Et bé, ça faisait longtemps que je n'avais pas regardé une telle purge. Skate or Die, ou comment prouver qu'il est possible de tout rater dans un film.
Ce qui agresse en premier lieu le spectateur, c'est la laideur de la réalisation, de la photo et du montage (casdédi à Miguel Courtois, le grand responsable de la manœuvre). La majorité des plans semble zoomer, avec un grain dégueulasse (j'ai même douté d'un problème technique sur le BR), ce qui donne un cadre oppressant et anxiogène. Le montage clipesque renforce d'autant l'illisibilité de certaines scènes que c'en devient souvent une torture visuelle, jusqu'à frôler l'art lorsque le monteur décide d'ajouter à sa bouillie des effets ringards imbitables (filtre noir et blanc, superposition de plans, etc.) et de prendre en otage la bande-son pour la forcer à suivre ses errances créatrices.
Difficile dans ces conditions de réussir à valoriser les rares plans de skating, un comble pour un film qui mise tout sur ses 2 champions, quitte à sacrifier leur talent d'acteur (version je ne connais aucune variation émotionnelle que je sois en train de fumer un pétard, de dénoncer un triple homicide, de manquer d'être tué ou de me lamenter sur un proche mourant). A ce sujet, on sent une volonté de limiter les risques en donnant très peu de dialogue aux compères (même techniques avec les méchants, dont Passi qui malgré une présence continue à l'écran n'a qu'une seule scène de texte). Par contre, reconnaissons l'honnêteté de la jaquette qui montre nos héros en train d'accomplir la performance la plus employée du film : regarder par dessus son épaule que ses poursuivants sont toujours là.

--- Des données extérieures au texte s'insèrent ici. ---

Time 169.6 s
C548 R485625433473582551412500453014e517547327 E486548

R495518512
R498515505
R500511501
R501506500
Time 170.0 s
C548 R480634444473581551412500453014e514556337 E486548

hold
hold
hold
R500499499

En effet, tout à sa tentative de vendre de la coolitude à son public espéré, Skate or Die ne s'embarrasse pas d'un scénario trop encombrant et se contente d'une course-poursuite interminable entre les 2 skaters et un trio de flics ripous qui tentent de les abattre en plein air au vu et au su de tous, sans cesse relancée par d'improbables retrouvailles au hasard d'une rue (c'est petit Paris en fait). Aucune caractérisation des personnages pour accompagner cette feuille de PQ scénaristique (on ne sait strictement rien des personnages que l'on suit). Bon, c'est pas non plus un procédé nouveau et même que parfois ça marche (Mad Max Fury Road pour peu qu' évoquer ce chef d'oeuvre en même temps que Skate or Die n'entraine pas une destruction de l'univers). Mais évidemment, là, non.

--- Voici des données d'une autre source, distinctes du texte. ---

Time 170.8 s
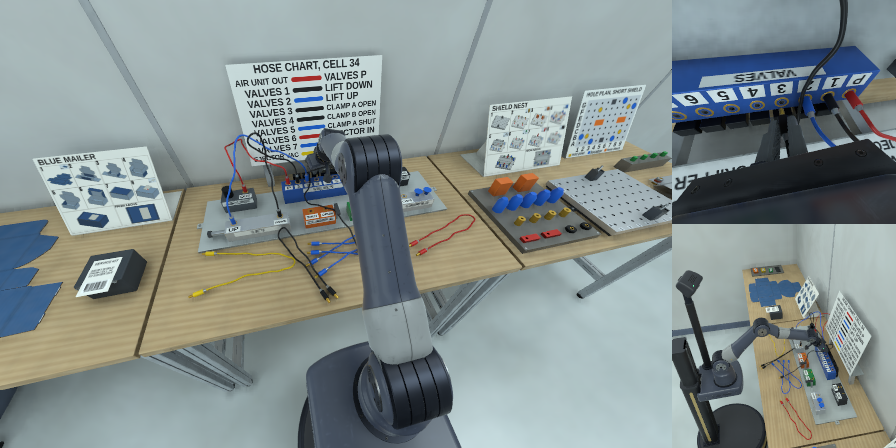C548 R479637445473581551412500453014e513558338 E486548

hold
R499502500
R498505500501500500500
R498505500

Et si la première demi-heure est suffisamment convenue pour que le public se contente de râler sur la nullité de la réalisation, le point de rupture finit par arriver lors du sound system wagga mouffine dans un entrepôt désaffecté géant du XXème arrondissement, où tous les vas-nus pieds cosmopolites du coin trémoussent leur booty tandis que la parraine de Harlem, version espagnole, gère son bizness dans ses locaux (elle a 10 pieds de beuh, ça rigole plus). Quand par intuition "je nique la logique", les ripous se pointent, que tous les lascars sortent leurs calibres (hein quoi ?) et que Miguel Courtois se prend pour un grand réalisateur de gunfights à l'américaine, la suspension d'incrédulité, déjà bien meurtrie, crie grâce d'être souillée par tous ses orifices. La suite n'est plus qu'une série d'idioties confondantes (comprenant un moche moche moche saut de l'ange en skate), jusqu'à une conclusion interminable et un point final profondément débile et inutile.

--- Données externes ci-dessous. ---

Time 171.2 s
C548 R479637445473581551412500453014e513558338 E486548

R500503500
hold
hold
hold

J'entends bien la question que vous vous posez : nanar ou pas ? Question délicate et réponse tout autant : je dirais plutôt on car on ne se marre pas vraiment, on est surtout dans l'effondrement consterné de tronche dans le canapé en espérant ne pas avoir vu ce qu'on vient malheureusement de voir. Mais dans son échec parfait qui vire à la fascination, Skate or Die peut tout de même contenter des spectateurs tordus qui pourraient vouloir se rappeler par contraste pourquoi le cinéma de qualité, c'est bien.
Le casting du film offre quelques anecdotes notables (la 3ème va vous étonner) : on y trouve Rachida Brakni (l'épouse de Eric Cantona) et Elsa Pataky (épouse de Chris Hemsworthe mais aussi actrice récurrente de la saga Fast and Furious ; l'histoire de dit pas si avoir survécu à un tel crash artistique l'a aidée à décocher son rôle). Et dans les seconds voire troisièmes rôles, on aperçoit Vincent Desagnat (dans une séquence très vaguement humoristique qui tranche avec tout le reste), Nicolas "Bohort" Gabion, Antoine du Merle (la gamin des 3 Frères) et Jean-Guy Fechner (un Charlot).